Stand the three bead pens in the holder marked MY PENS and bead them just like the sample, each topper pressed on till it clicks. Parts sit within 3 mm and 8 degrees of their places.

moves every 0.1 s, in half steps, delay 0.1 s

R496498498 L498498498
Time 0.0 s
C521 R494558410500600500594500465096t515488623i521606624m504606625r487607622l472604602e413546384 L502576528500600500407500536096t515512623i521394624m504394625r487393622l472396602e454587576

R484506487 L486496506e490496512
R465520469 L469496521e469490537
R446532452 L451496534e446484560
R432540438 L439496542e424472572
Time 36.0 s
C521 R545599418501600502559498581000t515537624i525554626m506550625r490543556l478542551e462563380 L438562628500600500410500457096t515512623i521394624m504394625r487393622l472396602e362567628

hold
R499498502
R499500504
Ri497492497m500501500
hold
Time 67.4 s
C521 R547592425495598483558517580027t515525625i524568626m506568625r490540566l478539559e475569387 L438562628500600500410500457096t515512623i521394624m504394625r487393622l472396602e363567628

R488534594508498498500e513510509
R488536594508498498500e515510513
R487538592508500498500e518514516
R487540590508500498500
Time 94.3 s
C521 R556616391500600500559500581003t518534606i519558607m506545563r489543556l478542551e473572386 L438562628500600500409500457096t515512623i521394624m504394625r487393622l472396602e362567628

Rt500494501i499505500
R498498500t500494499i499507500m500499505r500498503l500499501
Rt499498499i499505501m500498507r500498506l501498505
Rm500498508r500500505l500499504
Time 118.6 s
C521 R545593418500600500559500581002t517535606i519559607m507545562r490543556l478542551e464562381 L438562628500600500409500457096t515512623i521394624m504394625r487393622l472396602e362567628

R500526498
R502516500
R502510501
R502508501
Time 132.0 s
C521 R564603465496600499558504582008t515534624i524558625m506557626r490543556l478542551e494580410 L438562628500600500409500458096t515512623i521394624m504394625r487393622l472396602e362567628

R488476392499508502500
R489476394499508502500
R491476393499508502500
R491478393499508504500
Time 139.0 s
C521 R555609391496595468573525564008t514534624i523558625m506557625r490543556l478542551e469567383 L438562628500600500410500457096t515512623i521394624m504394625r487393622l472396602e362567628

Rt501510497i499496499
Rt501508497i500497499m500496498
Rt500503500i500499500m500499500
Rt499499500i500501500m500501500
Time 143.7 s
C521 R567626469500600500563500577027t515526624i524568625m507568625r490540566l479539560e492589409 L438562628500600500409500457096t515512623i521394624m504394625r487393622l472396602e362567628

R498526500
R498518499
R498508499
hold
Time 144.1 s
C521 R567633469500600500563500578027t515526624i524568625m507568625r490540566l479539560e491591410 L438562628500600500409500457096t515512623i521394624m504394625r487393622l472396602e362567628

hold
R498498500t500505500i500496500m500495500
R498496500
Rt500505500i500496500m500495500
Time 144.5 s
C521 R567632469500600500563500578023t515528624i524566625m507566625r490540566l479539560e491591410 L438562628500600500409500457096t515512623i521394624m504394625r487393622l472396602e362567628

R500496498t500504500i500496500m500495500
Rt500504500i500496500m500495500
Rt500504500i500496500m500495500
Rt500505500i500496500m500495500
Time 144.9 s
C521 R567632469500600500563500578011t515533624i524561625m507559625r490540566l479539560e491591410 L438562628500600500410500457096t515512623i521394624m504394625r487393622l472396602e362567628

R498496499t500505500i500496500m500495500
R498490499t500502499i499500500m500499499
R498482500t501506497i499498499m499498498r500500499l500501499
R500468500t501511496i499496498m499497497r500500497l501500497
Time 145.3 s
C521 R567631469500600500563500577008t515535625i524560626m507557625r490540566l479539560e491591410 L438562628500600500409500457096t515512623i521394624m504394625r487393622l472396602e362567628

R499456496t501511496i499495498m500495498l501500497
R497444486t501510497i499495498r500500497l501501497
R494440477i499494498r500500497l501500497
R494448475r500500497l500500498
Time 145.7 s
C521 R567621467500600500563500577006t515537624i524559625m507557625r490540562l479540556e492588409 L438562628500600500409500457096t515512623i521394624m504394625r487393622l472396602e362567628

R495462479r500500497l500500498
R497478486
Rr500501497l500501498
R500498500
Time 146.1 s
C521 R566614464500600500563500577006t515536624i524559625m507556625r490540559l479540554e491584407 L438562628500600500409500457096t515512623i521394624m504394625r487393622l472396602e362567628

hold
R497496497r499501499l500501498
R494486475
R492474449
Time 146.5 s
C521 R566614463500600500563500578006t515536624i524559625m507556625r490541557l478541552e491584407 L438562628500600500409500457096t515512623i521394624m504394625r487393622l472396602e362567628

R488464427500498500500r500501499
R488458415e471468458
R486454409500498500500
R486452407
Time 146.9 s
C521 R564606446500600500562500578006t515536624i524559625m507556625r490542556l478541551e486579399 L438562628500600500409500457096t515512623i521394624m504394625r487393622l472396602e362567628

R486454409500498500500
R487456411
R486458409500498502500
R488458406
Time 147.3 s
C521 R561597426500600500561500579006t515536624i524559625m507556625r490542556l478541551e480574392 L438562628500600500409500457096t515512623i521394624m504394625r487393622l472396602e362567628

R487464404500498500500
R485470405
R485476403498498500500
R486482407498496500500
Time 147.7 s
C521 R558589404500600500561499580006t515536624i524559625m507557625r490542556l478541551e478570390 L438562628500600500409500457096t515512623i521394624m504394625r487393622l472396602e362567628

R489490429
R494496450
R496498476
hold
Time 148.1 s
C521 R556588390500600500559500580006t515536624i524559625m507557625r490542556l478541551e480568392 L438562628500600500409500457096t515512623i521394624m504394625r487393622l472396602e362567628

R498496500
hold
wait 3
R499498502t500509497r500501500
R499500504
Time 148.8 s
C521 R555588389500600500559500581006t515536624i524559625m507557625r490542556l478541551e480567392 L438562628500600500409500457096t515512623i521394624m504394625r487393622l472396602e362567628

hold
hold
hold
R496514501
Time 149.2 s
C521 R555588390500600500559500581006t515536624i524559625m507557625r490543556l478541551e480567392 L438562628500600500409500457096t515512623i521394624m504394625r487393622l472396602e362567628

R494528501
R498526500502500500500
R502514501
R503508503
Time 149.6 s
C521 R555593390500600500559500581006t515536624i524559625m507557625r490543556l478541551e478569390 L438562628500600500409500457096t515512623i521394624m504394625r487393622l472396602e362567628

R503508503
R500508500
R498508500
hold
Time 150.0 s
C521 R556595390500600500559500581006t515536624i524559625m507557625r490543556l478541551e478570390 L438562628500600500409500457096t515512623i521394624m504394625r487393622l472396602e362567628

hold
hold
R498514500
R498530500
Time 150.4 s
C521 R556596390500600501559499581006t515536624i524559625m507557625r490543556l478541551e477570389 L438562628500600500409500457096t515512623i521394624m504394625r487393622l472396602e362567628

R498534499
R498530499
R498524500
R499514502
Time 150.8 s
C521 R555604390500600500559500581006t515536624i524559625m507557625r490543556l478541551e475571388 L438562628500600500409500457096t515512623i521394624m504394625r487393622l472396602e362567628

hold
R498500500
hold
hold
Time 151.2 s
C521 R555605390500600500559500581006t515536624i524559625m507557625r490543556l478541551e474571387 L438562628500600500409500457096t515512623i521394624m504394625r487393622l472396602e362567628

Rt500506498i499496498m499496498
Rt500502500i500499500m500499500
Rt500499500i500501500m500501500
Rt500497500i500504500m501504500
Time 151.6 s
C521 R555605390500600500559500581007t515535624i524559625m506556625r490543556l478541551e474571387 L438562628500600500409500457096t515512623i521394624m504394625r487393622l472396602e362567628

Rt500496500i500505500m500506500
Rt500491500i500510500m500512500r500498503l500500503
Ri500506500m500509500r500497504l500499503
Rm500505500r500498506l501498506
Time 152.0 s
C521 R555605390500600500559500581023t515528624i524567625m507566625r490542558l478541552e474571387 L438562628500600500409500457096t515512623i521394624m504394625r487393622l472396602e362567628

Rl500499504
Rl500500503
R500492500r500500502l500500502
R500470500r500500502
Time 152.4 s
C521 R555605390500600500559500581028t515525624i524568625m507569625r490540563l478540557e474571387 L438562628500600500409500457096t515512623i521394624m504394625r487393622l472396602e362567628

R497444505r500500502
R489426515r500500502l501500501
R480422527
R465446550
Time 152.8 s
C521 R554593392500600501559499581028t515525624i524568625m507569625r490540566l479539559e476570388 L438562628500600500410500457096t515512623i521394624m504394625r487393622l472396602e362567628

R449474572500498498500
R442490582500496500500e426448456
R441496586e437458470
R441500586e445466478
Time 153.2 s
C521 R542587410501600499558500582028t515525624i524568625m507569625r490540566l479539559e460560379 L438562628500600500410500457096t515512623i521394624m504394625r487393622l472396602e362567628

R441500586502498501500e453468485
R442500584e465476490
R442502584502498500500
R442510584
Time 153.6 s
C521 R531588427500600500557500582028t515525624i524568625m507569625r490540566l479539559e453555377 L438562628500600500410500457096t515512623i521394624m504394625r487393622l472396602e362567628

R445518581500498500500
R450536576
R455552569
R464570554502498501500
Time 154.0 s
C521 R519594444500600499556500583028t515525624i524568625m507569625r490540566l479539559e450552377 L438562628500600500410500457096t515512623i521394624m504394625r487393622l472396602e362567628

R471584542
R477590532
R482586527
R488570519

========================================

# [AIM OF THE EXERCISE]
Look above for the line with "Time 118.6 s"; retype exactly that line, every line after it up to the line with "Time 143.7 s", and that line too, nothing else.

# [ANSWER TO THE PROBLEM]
Time 118.6 s
C521 R545593418500600500559500581002t517535606i519559607m507545562r490543556l478542551e464562381 L438562628500600500409500457096t515512623i521394624m504394625r487393622l472396602e362567628

R500526498
R502516500
R502510501
R502508501
Time 132.0 s
C521 R564603465496600499558504582008t515534624i524558625m506557626r490543556l478542551e494580410 L438562628500600500409500458096t515512623i521394624m504394625r487393622l472396602e362567628

R488476392499508502500
R489476394499508502500
R491476393499508502500
R491478393499508504500
Time 139.0 s
C521 R555609391496595468573525564008t514534624i523558625m506557625r490543556l478542551e469567383 L438562628500600500410500457096t515512623i521394624m504394625r487393622l472396602e362567628

Rt501510497i499496499
Rt501508497i500497499m500496498
Rt500503500i500499500m500499500
Rt499499500i500501500m500501500
Time 143.7 s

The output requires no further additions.